You’ve got that Revolutionary Style
and there’s gotta be a meme for that

Skin Or Flag

We depend upon
a fog of hope 
to keep us from 
having to admit

that we are tied to harm
with each step we take
and our march
to a better world
will kill someone
regardless of our intent

as the nature
of our privilege
is to keep us
from understanding
what level of poison
is required to maintain
all this glory
for our benefit;

even if we 
go to the right meetings,
the right parades
and protests; even if we
talk and walk
the proper talk and walk;

even if we are 
good and pure and
say our prayers at night,

the simple facts of
skin and flag
can shift us
from caring human to
unwitting monster
whether we walk
in dark or light.

One Thousand Cuts

if we find
after the last act
that in the end
all it would have taken
was one thousand people
with tiny scalpels
crowding in and each
slightly nicking that Demon
till it finally
fell weakly down
we will die wondering
why we did not
issue a blade
to anyone who
could get close enough

if we realize too late
just before the last stroke
of the closing bell
that one full shout
from a million throats
could have blown the prison doors off
and rendered the cells
we will wail in the afterdust
wondering why did we not
encourage folks
to gather and scream
bloody triumph
into the faces of our jailers

if as we die we recognize
that all it would have taken
to win
was to fight as dirty as they did

if we become extinct
because we were not willing
to pay it forward with small crimes
against the flesh of the big criminals

we will perish
having deserved

what we are getting
right now

How To Pronounce The Name

In the mornings, disciples argue
about the right way to pronounce the One Name.
Some stand strong upon there being no Name

for what doesn’t exist, so why discuss it 
at all? They bicker and now and then
come to blows and bitter silence.

These many descriptions of God,
even the ones that deny a God at all,
all feel like wounds left untreated.

The flies buzz around the possible names.
Sometimes they sound like threats.
Sometimes they sound like laughter

and the scent floating in the air above them
is like flowers stacked on a grave
not entirely filled with earth.

A strong breeze brings healing
blowing in from all directions at once.
When the air clears behind it

there’s nothing to hear, nothing
to sense at all.
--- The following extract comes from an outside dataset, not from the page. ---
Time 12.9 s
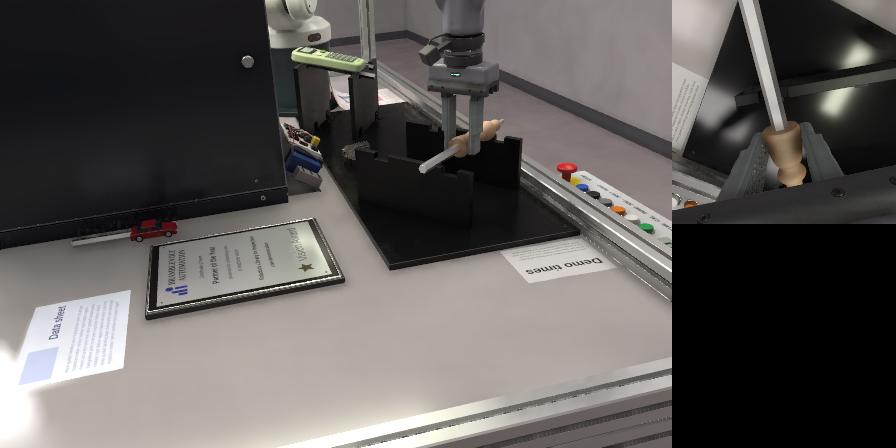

The disciples begin to dance
to what they think is the drumbeat

of the True Name being spoken at last
but it’s only the wind stretching the grass,
bending the trees, shifting the ocean onto shore.

Making Fists

If you do not see
why some of us
are making fists,

consider that 
our open hands
have been slapped away,

bound to stakes for burning,
even cut off so often

that balling them
into stones that cannot be
so easily moved

seems to be
the last choice left
to us.

We reserve the right
to open them again,
buds becoming blooms,

once we can trust
that true spring
has come.

An American Prayer 2019

cursed be the past in repose upon its legacy whether true or false.
cursed be the imagined landscape of plenty and peace.

cursed be the flag of mistake and protection of the one at the expense of the Other.
cursed be the song performed upon occasions of contest and symbolic war.

cursed be the paint by number picture of normal and right and ordinary.
cursed be the faces made up to seem divine and honorable.

cursed be the banners of cowardice and treason made to seem virile.
cursed be the weapons borne openly into street and school and synagogue.

holy the color of truth seen in spite of prism and lens and curtain.
holy the strength restrained by robbed wallets and pockets sewn shut.

holy the fullness of the body in defiance of the shame of expectation.
holy the strength of the body when taxed with reluctance and sorrow.

holy the ground full of origin bones waiting to be dug up and displayed.
holy the diggers of bones as they lie awake in the storm of disturbed ghosts.

holy the mascots and caricatures donning their own skin again at last.
holy the snake in the deep crust writhing and preparing to break through.

we lay the prayer upon the day whenever and wherever we wake.
we lay the prayer down on the table before the selective feast.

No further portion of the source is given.